Goal of talk: copy and pastable snippets that just work so you don’t have to fight to get things that work [there’s not enough of this to help beginners get over that initial hump]. The slides are available at http://talks.php.net/show/openhack and these notes are probably best read as commentary alongside the code examples.

[Since it’s a hack day, some] Hack ideas: fix something you use every day; build your own targeted search engine; improve the look of search results; play with semantic web tools to make the web more semantic; tell the world what kind of data you have – if a resume, use hResume or other appropriate microformats/markup; go local – tools for helping your local community; hack for good – make the world a better place.
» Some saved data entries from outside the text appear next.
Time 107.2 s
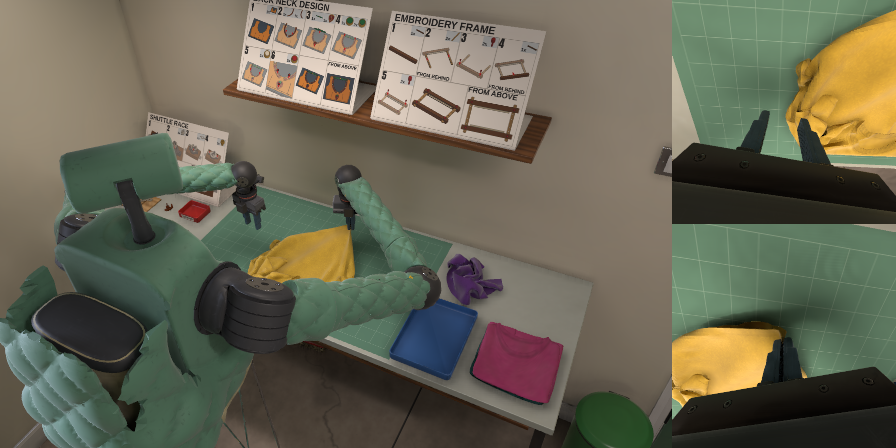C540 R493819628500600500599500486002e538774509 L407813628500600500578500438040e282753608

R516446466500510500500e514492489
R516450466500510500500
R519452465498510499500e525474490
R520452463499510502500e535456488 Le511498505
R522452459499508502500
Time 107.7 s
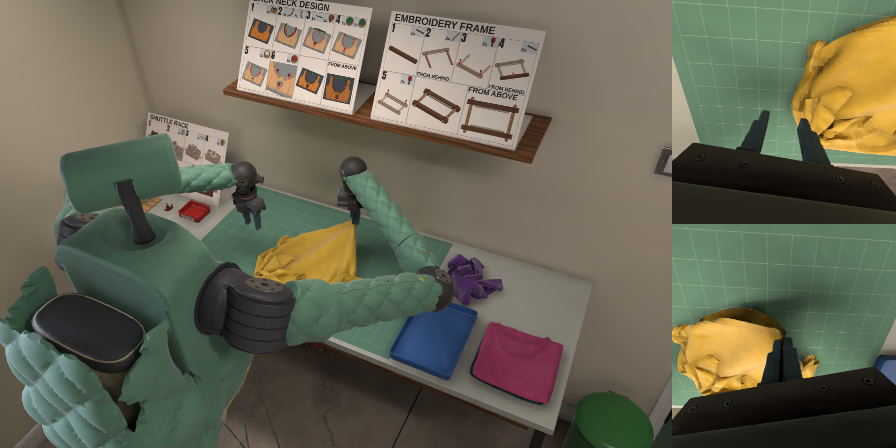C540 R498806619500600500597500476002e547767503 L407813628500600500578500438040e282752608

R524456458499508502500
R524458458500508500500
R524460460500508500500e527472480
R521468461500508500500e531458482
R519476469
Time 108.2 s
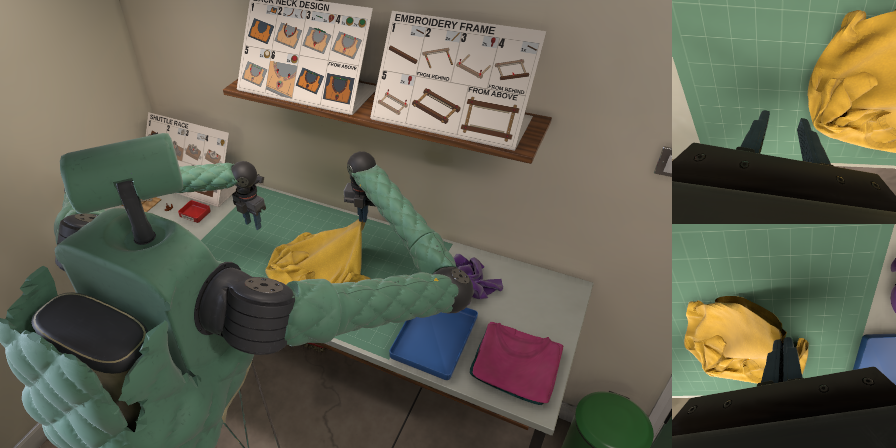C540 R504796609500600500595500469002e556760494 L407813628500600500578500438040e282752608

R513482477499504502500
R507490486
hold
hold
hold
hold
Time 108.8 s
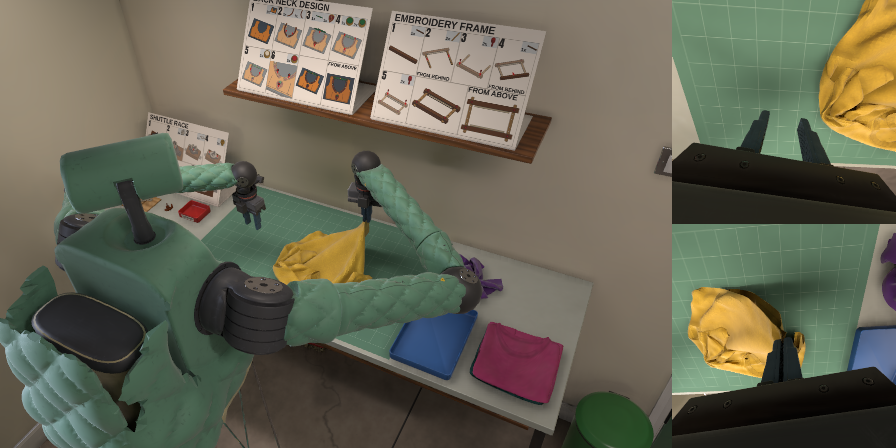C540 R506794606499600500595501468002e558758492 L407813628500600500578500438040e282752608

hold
SearchMonkey and BOSS are blending together a little bit.

What we need to learn
With PHP – enough to handle simple requests; talk to backend datastore; how to parse XML with PHP, how to generate JSON, some basic javasccript, a JavaScript utility library like YUI or jquery.

parsing XML: simpleXML_load_file() – can load entire URL or local file.
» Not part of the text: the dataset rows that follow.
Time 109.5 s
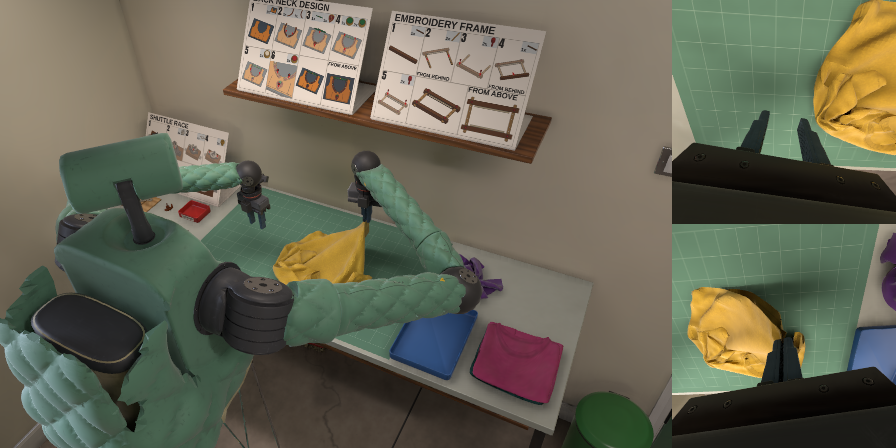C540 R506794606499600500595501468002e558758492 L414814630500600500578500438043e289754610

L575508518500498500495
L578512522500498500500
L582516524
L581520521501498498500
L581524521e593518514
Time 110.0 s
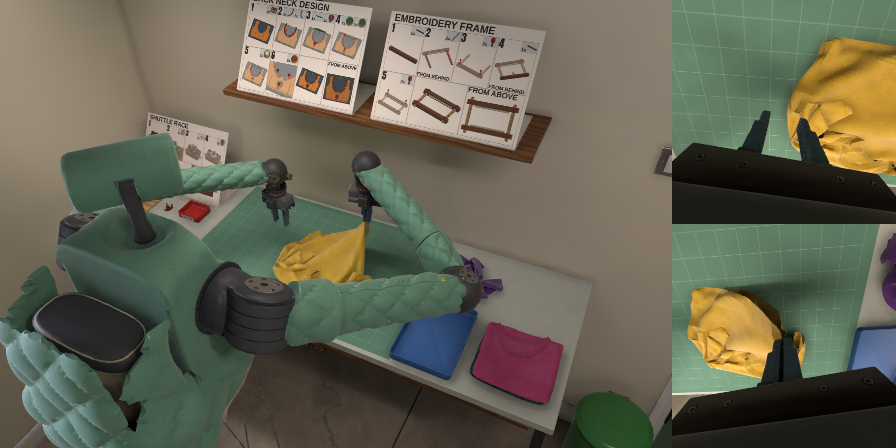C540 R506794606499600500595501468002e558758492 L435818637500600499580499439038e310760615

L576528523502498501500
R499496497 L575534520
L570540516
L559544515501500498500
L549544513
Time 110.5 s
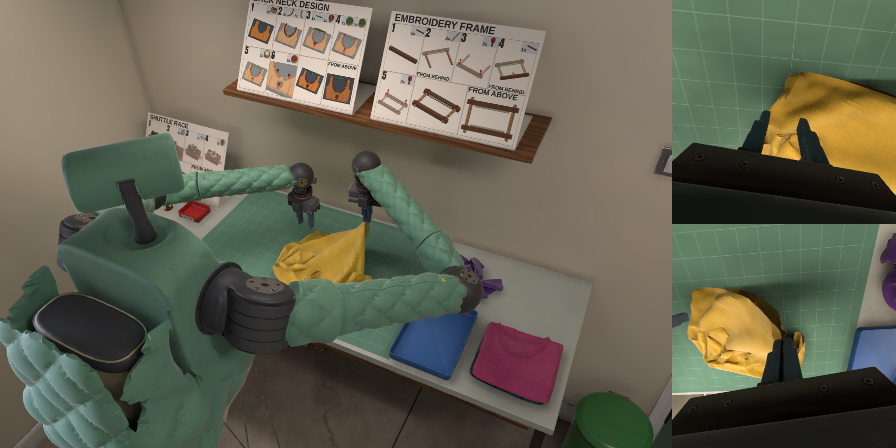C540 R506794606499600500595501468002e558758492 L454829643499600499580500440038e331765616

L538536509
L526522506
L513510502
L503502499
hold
Attributes on node show up as array. Namespace attributes call children of node, name namespace as argument.

Now know how to parse XML, can get lots of other stuff.
Context extraction service, Yahoo – doesn’t get enough attention. Post all text, gives you back four or five key terms – can then do an image search off them. Or match ads to webpages.

Can use get or post (curl) – usually too much for get.

PHP to JavaScript on initial page load: JSON_encode -> javascript.

Javascript to PHP (and back)
If you can figure out these six lines of code, you can write anything in the world. How every modern web application works.
Server-side php, client-side javascript.

‘There’s nothing to building web applications, you just have to break everything down into small enough chunks that it all becomes trivial’.

AJAX in 30 seconds.
Inline comments in code would help for people reading it without hearing the talk at the same time.

JavaScript libraries to the rescue
load maps API, create container (div) for the map, then fill it.

Form – on submit call return updateMap(); with new location.

YGeoRSS – if have GeoRSS file… can point to it.

GeoPlanet – assigns a WOE ID to a place. Locations are more than just a lat long – carry way more information. Basically gives you a foreign key. YQL is starting to make the web a giant database. Can make joins across APIs – woeid works as fk.

YQL – ‘combines all the APIs on the web into a single API’.

Add a cache – nice to YQL, and also good for demos etc. Copy and paste cache function from his slides – does a local cache on URL. Hashed with md5. Using PHP streams – #defn. Adding a cache speeds up developing when hacking (esp as won’t be waiting for the wifi). [This is a pretty damn good tip cos it’s really useful and not immediately obvious.]

XPath on URL using PHP’s OAuth extension

SearchMonkey – social engineering people into caring about semantic data on the web. For non-geeks, search plug-in mechanism that will spruce up search results page. Encourages people to add semantic data so their search result is as sexy as their competitors – so goal is that people will start adding semantic data.

‘If you’re doing web stuff, and don’t know about microformats, and your resume doesn’t have hResume, you’re not getting a job with Yahoo.’

Question: how are microformats different to RDFa?
Answer: there are different types of microformats – some very specific ones, eg hResume, hCal. RDFa – adding arbitrary tags to page. even if no specific way to describe your data. But there’s a standard set of mark-ups for a resume so can use that. if your data doesn’t match anything at microfomats.org then use RDFa or erdf (?).